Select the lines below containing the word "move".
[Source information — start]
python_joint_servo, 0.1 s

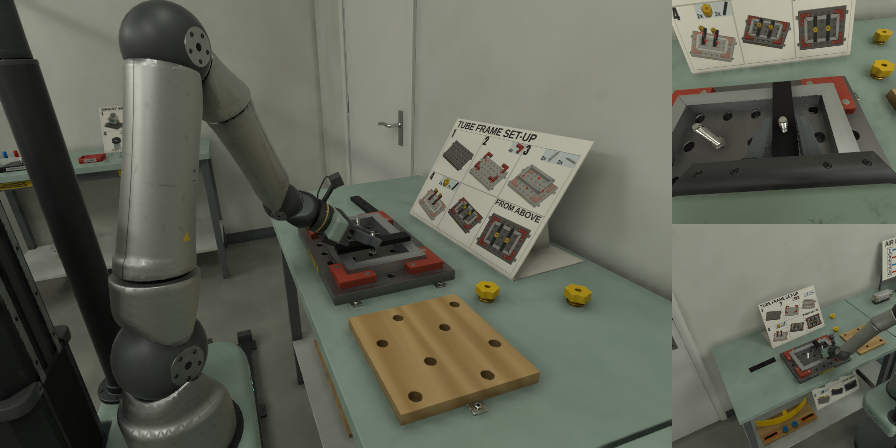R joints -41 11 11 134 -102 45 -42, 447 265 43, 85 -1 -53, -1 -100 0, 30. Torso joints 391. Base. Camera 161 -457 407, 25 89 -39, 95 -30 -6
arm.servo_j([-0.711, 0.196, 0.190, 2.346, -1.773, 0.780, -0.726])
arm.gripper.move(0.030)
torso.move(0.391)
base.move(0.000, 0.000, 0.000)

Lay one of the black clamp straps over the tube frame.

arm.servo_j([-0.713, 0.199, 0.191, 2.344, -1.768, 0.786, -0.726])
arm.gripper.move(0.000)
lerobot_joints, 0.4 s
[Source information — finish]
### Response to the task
arm.gripper.move(0.030)
torso.move(0.391)
base.move(0.000, 0.000, 0.000)
arm.gripper.move(0.000)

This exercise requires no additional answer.